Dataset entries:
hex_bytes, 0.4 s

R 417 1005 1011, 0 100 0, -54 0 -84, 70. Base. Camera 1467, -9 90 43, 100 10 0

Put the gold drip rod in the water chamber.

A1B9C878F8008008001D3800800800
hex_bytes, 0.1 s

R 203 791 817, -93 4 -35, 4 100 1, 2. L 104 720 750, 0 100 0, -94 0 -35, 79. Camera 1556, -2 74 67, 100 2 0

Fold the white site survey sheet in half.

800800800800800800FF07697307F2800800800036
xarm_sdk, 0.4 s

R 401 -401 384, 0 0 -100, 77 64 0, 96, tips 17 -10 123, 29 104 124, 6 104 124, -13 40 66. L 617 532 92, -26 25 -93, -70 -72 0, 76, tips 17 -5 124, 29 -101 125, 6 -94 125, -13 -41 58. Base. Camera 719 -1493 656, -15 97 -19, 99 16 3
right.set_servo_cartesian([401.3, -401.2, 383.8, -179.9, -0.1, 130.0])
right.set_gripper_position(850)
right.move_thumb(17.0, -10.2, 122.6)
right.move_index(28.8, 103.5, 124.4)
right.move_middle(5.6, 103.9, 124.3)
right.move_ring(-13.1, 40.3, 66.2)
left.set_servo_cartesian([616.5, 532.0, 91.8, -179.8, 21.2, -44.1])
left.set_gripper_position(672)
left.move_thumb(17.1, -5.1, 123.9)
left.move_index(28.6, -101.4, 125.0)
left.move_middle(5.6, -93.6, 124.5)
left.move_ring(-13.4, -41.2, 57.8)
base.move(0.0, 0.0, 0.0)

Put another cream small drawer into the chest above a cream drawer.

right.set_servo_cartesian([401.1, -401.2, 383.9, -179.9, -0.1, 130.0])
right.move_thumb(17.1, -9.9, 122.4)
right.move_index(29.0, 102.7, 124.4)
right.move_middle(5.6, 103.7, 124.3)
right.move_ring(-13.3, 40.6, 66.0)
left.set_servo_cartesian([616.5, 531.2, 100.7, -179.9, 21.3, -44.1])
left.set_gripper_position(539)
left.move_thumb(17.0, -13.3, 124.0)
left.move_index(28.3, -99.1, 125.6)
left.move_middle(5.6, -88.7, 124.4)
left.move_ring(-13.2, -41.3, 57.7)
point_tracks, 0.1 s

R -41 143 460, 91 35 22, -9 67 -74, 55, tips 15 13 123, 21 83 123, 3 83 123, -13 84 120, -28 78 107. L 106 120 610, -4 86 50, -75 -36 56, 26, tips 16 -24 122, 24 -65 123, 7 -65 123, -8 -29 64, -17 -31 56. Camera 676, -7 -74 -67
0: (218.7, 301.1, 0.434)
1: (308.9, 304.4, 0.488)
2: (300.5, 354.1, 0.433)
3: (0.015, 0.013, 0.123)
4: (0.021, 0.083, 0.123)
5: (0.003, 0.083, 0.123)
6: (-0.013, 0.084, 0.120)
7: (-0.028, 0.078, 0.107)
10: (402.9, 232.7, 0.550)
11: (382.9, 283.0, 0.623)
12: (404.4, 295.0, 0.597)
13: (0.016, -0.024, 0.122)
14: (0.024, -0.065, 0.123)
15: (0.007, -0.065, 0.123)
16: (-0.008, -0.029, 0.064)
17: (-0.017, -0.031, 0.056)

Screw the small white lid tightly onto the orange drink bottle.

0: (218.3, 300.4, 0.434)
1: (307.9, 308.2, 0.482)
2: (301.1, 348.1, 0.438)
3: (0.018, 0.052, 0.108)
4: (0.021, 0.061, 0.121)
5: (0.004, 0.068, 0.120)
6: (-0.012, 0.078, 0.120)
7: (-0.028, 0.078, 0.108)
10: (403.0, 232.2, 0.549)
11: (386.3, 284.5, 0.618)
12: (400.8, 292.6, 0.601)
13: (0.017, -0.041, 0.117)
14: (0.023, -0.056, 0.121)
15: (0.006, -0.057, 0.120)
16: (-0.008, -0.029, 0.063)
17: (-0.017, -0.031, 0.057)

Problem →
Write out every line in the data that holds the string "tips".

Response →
R 401 -401 384, 0 0 -100, 77 64 0, 96, tips 17 -10 123, 29 104 124, 6 104 124, -13 40 66. L 617 532 92, -26 25 -93, -70 -72 0, 76, tips 17 -5 124, 29 -101 125, 6 -94 125, -13 -41 58. Base. Camera 719 -1493 656, -15 97 -19, 99 16 3
R -41 143 460, 91 35 22, -9 67 -74, 55, tips 15 13 123, 21 83 123, 3 83 123, -13 84 120, -28 78 107. L 106 120 610, -4 86 50, -75 -36 56, 26, tips 16 -24 122, 24 -65 123, 7 -65 123, -8 -29 64, -17 -31 56. Camera 676, -7 -74 -67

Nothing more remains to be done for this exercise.